Nun ist der Antrag eindeutig gerichtet an das Kultusministerium. Die Verantwortung zur Gestaltung der UN-Dekade „Bildung für nachhaltige Enzwicklung“ liegt ja beim Ministerium für Landwirtschaft und Umwelt, von dort wird auch der Aktionsplan des Landes Sachsen-Anhalt gesteuert, ein Beispiel ist der Runde Tisch, der viele aktive Partner vereint. Das Kultusministerium ist da zurückhaltender. Ja, natürlich, zur  Umweltbildung gibt es in allen wichtigen schulischen Dokumenten Aussagen in Hülle und Fülle: im Schulgesetz, in den Rahmenrichtlinien bzw. Lehrplänen und in anderen Dokumenten, aber Aussagen zur Bildung für nachhaltige Entwicklung kaum. Deshalb sollte der Antrag in den Schwerpunkten 1 bis 3 lieber darauf abzielen, die  Dreidimensionalität der Bildung für nachhaltige Entwicklung in alle Grundlagendokumenten für Bildung in Kindertagesstätten, in Schulen und in Hochschulen sowie anderen wissenschaftlichen Institutionen und in außerschulischen Einrichtungen aufzunehmen. Dort ist Bildung für nachhaltige Entwicklung bisher kaum verankert;  bearbeitet werden ihre Ziele nur in Form des Bundesprogramms „Transfer 21“ am Landesinstitut für Lehrerfort- und  -weiterbildung und Unterrichtsforschung des Landes Sachsen-Anhalt (LISA), und das an dieser Stelle allerdings sehr gut.

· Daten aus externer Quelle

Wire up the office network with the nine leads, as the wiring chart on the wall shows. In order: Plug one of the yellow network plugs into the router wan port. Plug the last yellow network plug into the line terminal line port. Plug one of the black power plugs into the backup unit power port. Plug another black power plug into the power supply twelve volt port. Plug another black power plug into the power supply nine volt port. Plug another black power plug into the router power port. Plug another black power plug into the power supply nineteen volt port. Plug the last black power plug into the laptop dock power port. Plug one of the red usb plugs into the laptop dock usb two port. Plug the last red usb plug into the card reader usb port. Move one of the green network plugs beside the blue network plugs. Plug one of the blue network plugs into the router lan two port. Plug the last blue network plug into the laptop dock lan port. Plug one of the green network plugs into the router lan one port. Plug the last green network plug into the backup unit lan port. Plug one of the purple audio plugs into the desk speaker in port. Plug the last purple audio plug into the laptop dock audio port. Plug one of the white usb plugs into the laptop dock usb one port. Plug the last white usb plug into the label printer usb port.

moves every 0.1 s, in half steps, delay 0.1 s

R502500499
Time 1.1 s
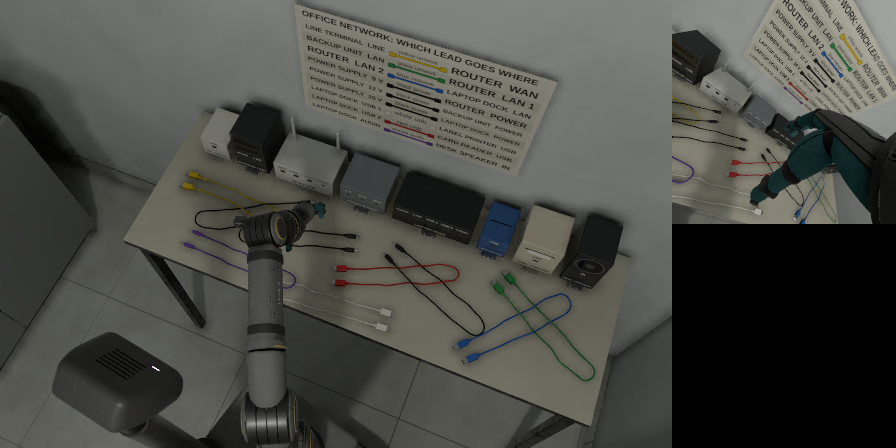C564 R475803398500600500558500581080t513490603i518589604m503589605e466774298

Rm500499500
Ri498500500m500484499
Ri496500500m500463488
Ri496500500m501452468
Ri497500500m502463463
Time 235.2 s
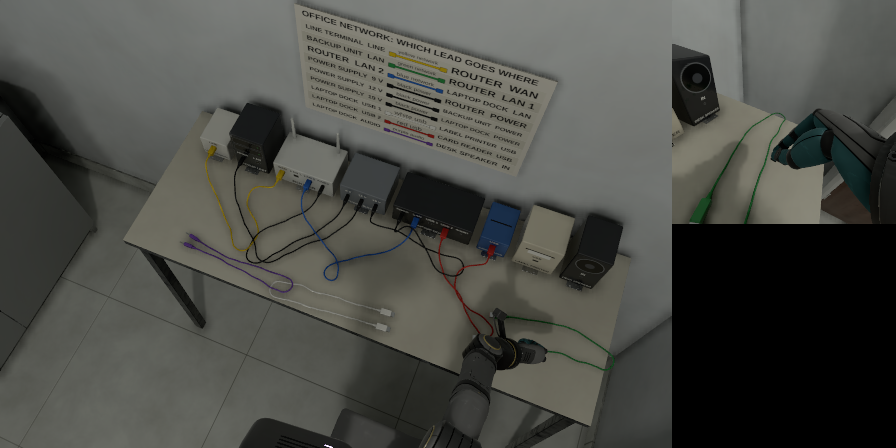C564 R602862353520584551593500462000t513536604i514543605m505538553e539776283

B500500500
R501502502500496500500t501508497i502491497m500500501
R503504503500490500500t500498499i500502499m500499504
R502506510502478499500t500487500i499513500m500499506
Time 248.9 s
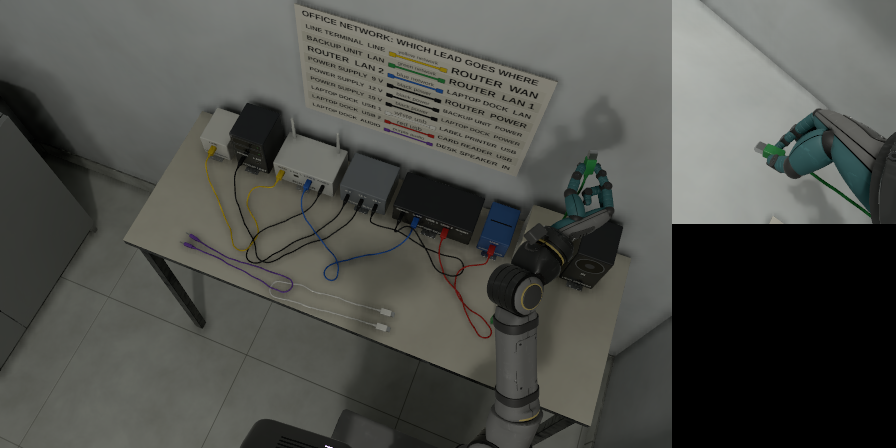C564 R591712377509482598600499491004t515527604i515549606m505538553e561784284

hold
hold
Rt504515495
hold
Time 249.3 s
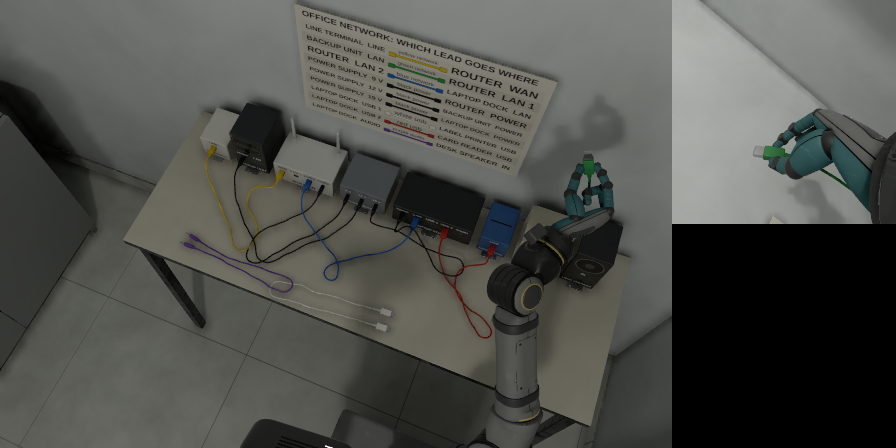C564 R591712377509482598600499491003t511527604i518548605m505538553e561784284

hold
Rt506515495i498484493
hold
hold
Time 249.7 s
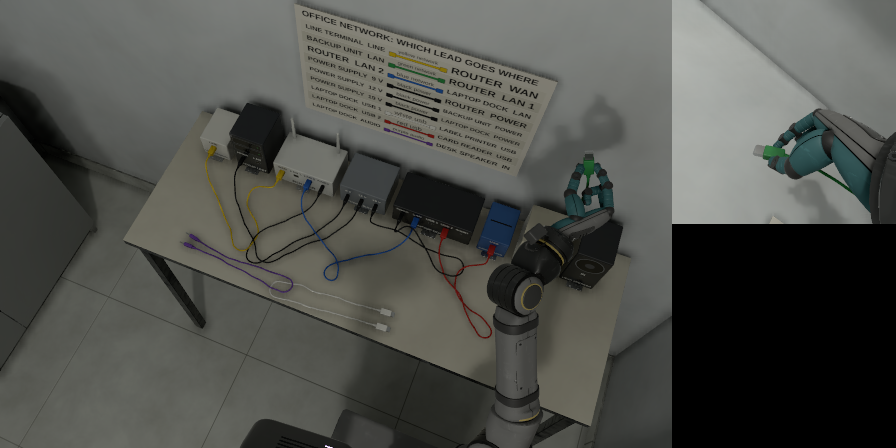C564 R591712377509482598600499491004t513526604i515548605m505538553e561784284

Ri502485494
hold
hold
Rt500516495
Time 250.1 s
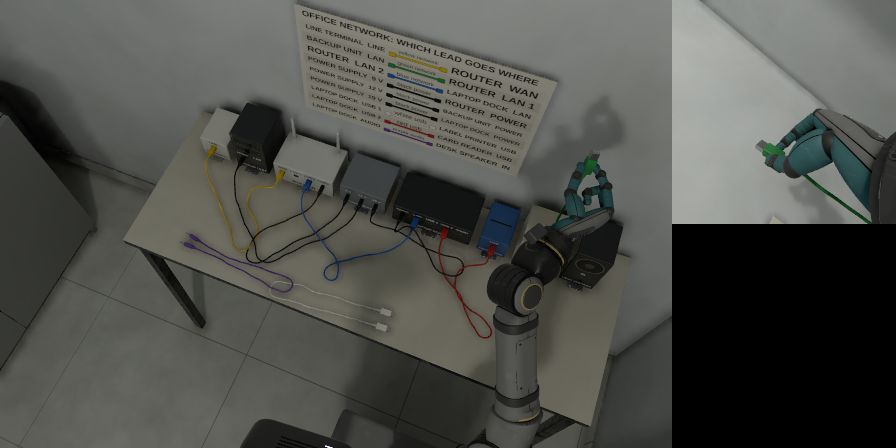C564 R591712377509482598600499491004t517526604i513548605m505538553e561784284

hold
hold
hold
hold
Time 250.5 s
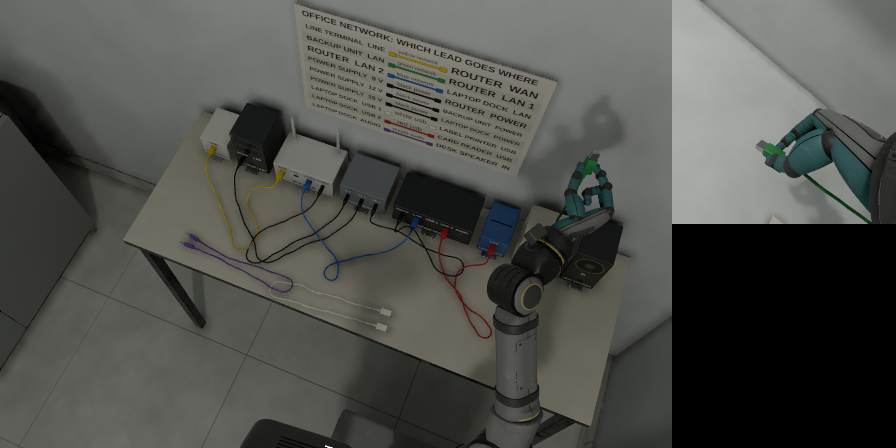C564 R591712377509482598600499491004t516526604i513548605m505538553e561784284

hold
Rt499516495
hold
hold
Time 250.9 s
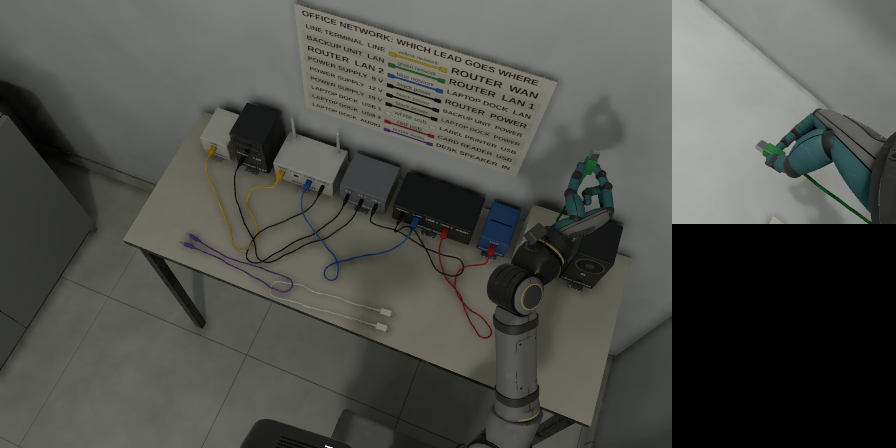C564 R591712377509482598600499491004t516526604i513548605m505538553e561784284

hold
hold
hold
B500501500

Wenn die veränderte Zielrichtung des Konzepts, so wie es unser Änderungsantrag in Teil 1 vorsieht, akzeptiert wird, dann können wir mit allen Schwerpunkten des Antrages mitgehen.

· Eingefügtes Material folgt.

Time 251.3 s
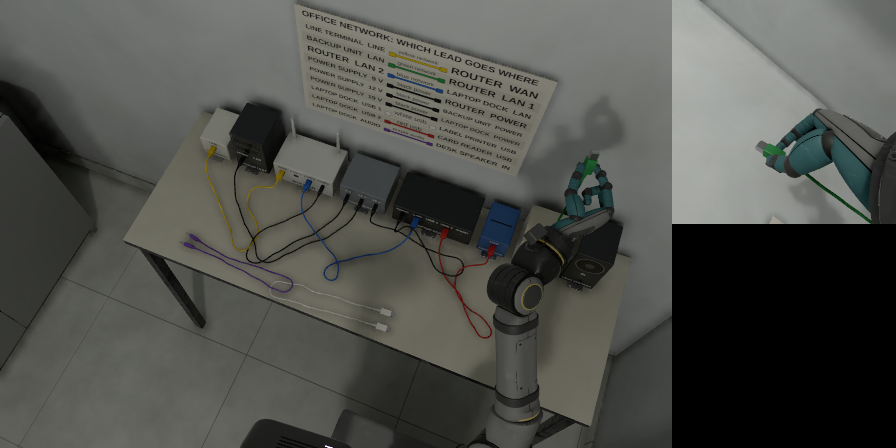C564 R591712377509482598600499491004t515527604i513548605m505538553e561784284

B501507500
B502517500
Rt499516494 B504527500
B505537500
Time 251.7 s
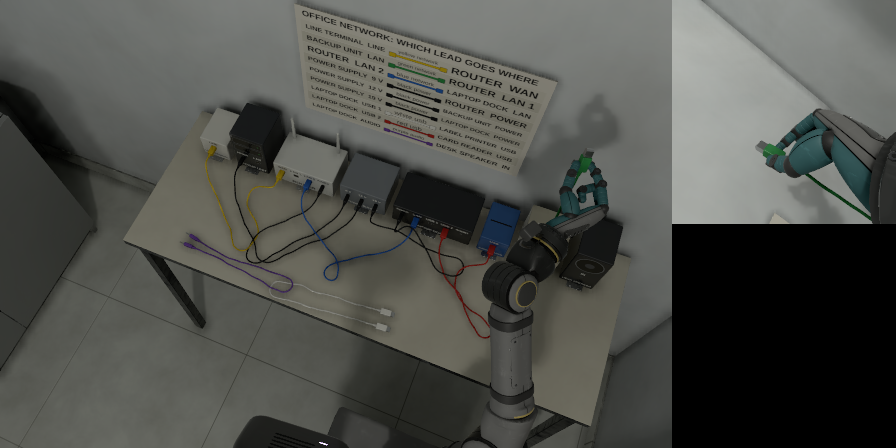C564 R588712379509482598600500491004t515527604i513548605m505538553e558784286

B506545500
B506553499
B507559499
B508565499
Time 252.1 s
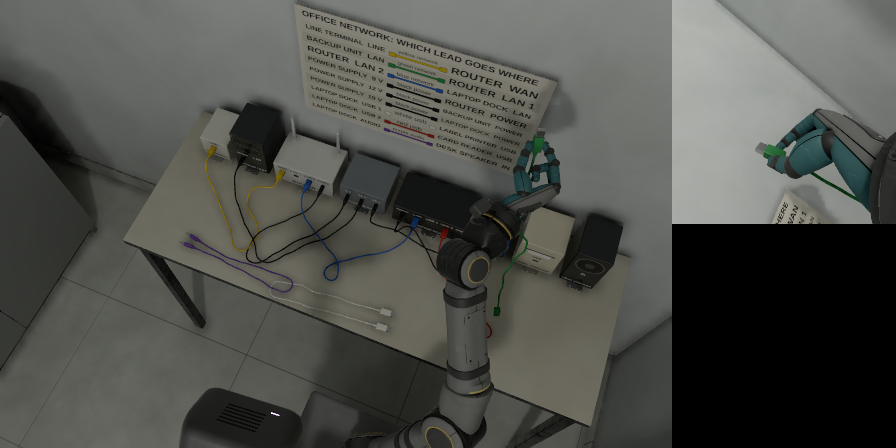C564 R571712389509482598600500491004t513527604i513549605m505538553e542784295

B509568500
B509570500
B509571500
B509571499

Nur Nr. 5 wünschen wir uns verändert: Hier beantragen wir eine Koordinierungsstelle des Netzwerkes (oder Beratungsstelle oder Kompetenzzentrum oder Servicezentrum). Und wir könnten uns als Aufgabe nicht nur die Zusammenführung aller Aktivitäten vorstellen, sondern auch Fortbildungsveranstaltungen für Lehrer und Interessierte, Anleitung bei der Errichtung von Schülerfirmen, bes. für Schüler mit Lernschwierigkeiten, Unterstützung bei der Rhythmisierung des Schultages an Ganztagsschulen, Unterstützung bei der Schulprogrammarbeit, Betreuung eines Portals „Bildung für nachhaltige Entwicklung“ zur Öffentlichkeitsarbeit und zur Bündelung aller Aktivitäten.

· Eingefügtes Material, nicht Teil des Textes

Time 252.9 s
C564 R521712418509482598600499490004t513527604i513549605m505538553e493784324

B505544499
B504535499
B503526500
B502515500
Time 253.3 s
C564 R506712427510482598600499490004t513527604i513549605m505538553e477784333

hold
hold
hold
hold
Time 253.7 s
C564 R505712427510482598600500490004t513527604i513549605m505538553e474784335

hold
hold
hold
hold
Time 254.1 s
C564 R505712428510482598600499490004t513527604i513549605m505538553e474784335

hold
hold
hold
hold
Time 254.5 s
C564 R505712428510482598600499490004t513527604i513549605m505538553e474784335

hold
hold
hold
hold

Gute Erfahrungen sind schon vorhanden. Als ehemalige Lehrerin bin ich am ehesten  mit denen am LISA vertraut:

  1. Von hier geht ohnehin die Moderation am Runden Tisch aus, der eine wichtige Rolle im Aktionsplan des Landes Sachsen-Anhalt spielt.
  2. Die Aktivitäten des hier gestalteten Bundesprogramms „Transfer 21“ haben eine  hohe Ausstrahlung auf die Schulen und andere dabei eingebundene Partner des Landes.
  3. Hier gibt es viele Beispiele für Projekte mit überzeugender Dokumentation, dabei legen die Multiplikatoren großen Wert auf die Verbindung von Sach- und Methodenkompetenz. Die Themen, z. B. Schülerfirmen, Syndrome des globalen Wandels, Selbstorganisiertes Lernen,  System- und Gruppenkompetenz, Selbst- und gegenseitige Evaluation geben Anregung für Ideen, die das Leben der Schüler begleiten sollen. Diese Angebote für Schulprojekte und schulinterne Lehrerfortbildungen werden von interessierten Schulen gut angenommen.
  4. Hier ist der Anlaufpunkt für die 12 Multiplikatoren des Landes, die das Thema „Bildung für nachhaltige Entwicklung“ bearbeiten. Von dieser Stelle geht ein Dank an sie und alle anderen Aktiven (Umweltzentren, Öko-Schulen, Jugendwaldheime, BUND, Evangelische Akademie u. a.); ohne sie und ihren Einsatz gäbe es nicht solche Erfolge bei „Transfer 21“; die einschlägigen Boschüren am LISA belegen dies.


Schließen will ich mit einem abgewandelten Sprichwort: „Willst du für ein Jahr vorsorgen, baue Getreide an. Willst du für ein Jahrzehnt vorsorgen, pflanze Bäume. Willst du für ein Jahrhundert vorsorgen, bilde Menschen.“

Ich werbe nochmals für unseren Änderungsantrag:

  1. Zielrichtung des Konzeptes sollte nicht nur die Umweltbildung, sondern Bildung für nachhaltige Entwicklung sein.
  2. Wir sollten nicht nur ein Netzwerk schaffen, sondern auch eine Spinne ins Netz setzen, die die Fäden spinnt und das Netz pflegt.